Influence of Angiotensin-Converting Enzyme Polymorphism on Neuropsychological Subacute Performance in Moderate and Severe Traumatic Brain Injury

Mar Ariza, Ph.D., Maria del Matarin, Ph.D., Carme Junqué, Ph.D., María Mataró, Ph.D., Immaculada Clemente, Ph.D., Pedro Moral, Ph.D., María Antonia Poca, M.D., Ph.D., Angel Garnacho, M.D., Ph.D. and Juan Sahuquillo, M.D., Ph.D.

Received November 5, 2004; revised February 15, 2005; accepted March 11, 2005. From the Department of Psychiatry and Clinical Psychobiology, University of Barcelona, Barcelona, Spain; the August Pi i Sunyer Biomedical Research Institute (IDIBAPS), Barcelona Spain; the Department of Animal Biology, University of Barcelona, Barcelona, Spain; the Department of Neurosurgery and Neurotraumatology Intensive Care Unit, Vall d'Hebron University Hospital, Autonomous University of Barcelona (UAB), Barcelona, Spain. Address correspondence to Dr. Ariza, Department of Psychiatry and Clinical Psychobiology, University of Barcelona, IDIBAPS C/Casanova, 143 08036 Barcelona; marizago7{at}docd4.ub.edu (E-mail).

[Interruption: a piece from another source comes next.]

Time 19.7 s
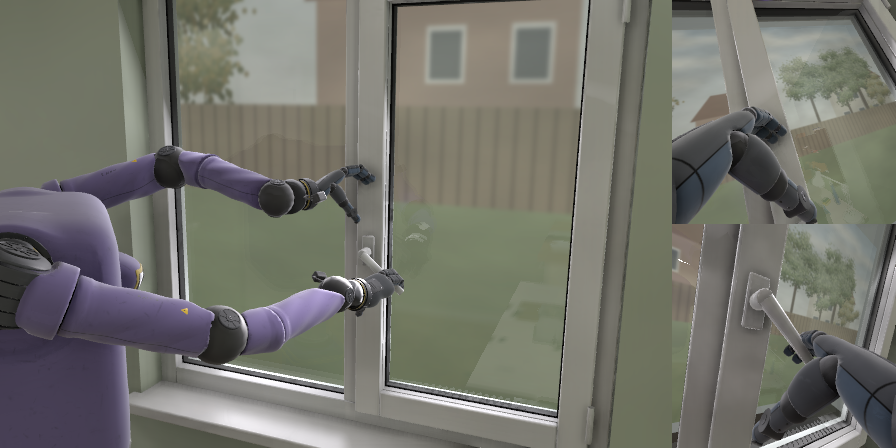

Traumatic brain injury (TBI) frequently results in cerebrovascular lesions that may increase secondary damage and cause neuropsychological impairment. Previous studies suggest an association among the insertion/deletion (I/D) polymorphism of the angiotensin-converting enzyme (ACE), cardiovascular disease, and cognitive performance. Clinical and experimental studies have demonstrated the beneficial effects of ACE inhibitor treatment on vascular injury, hypertension, brain ischemia, and cognitive functioning. In a sample of 73 moderate and severe TBI patients, the authors assessed whether cognitive sequelae differed in relation to the ACE I/D polymorphism. D allele carrier patients performed worse than those with I/I polymorphism on tests involving attention and processing speed. Findings suggest that the physiopathological changes associated with TBI may have greater consequences in ACE D allele carriers.